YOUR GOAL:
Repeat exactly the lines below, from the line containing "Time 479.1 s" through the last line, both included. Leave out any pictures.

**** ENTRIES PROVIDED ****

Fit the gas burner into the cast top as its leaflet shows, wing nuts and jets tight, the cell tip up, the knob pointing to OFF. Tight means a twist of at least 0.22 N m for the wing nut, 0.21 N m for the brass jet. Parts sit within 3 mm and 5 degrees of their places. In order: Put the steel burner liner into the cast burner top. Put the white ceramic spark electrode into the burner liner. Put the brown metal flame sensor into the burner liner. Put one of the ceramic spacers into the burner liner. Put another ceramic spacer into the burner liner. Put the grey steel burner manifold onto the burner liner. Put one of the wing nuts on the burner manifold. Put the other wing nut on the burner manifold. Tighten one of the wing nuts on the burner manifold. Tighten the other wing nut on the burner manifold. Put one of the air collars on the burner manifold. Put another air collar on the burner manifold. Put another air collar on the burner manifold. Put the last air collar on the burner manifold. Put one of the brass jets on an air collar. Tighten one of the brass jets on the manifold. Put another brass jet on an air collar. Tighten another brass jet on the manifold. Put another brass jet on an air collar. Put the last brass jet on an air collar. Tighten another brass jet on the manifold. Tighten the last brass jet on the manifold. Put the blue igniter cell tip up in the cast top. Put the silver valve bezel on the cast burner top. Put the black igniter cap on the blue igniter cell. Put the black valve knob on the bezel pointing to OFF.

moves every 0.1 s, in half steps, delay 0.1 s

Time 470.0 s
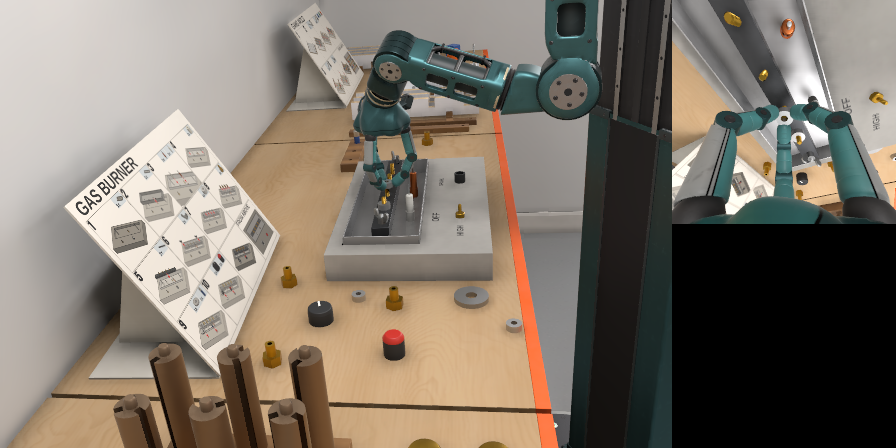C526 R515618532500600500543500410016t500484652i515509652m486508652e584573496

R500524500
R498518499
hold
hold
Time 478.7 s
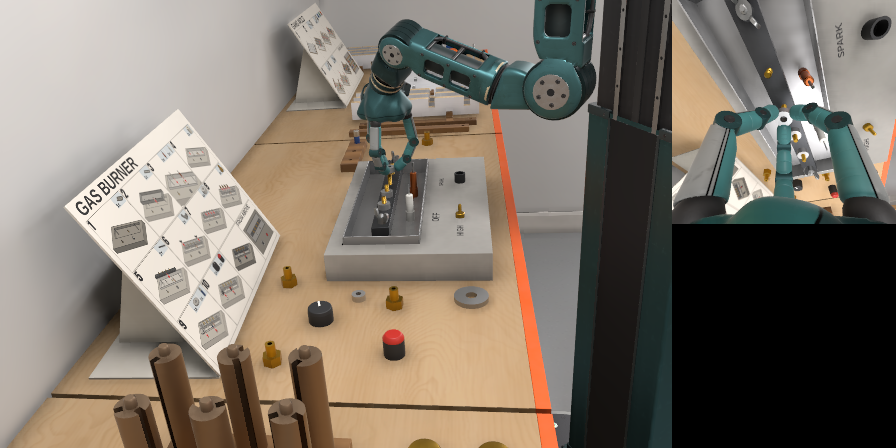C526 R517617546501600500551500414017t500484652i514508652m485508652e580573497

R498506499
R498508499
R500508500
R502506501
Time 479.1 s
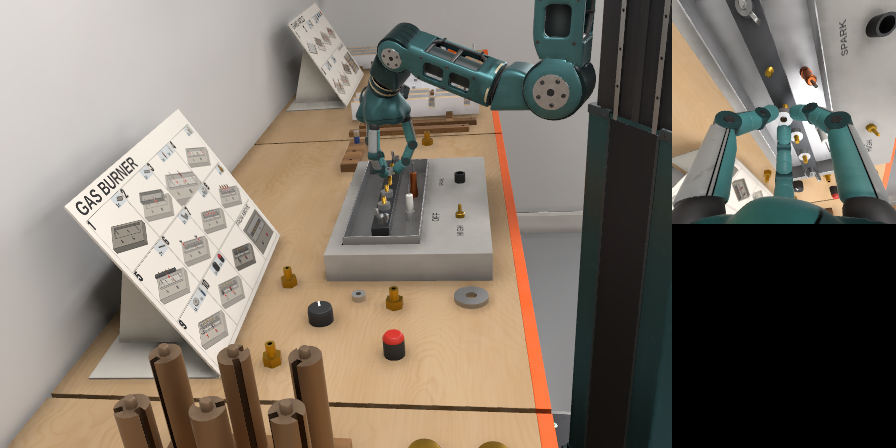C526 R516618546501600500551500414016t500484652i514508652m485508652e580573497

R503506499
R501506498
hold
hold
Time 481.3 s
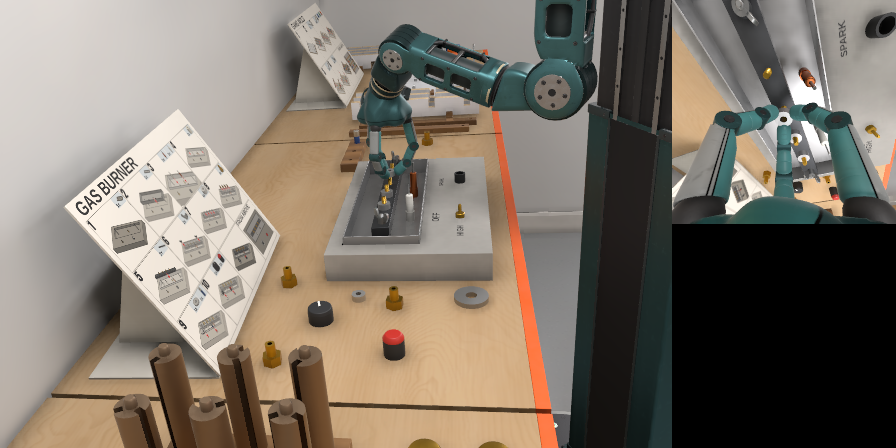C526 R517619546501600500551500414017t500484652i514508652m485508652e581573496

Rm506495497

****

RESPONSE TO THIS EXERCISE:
Time 479.1 s
C526 R516618546501600500551500414016t500484652i514508652m485508652e580573497

R503506499
R501506498
hold
hold
Time 481.3 s
C526 R517619546501600500551500414017t500484652i514508652m485508652e581573496

Rm506495497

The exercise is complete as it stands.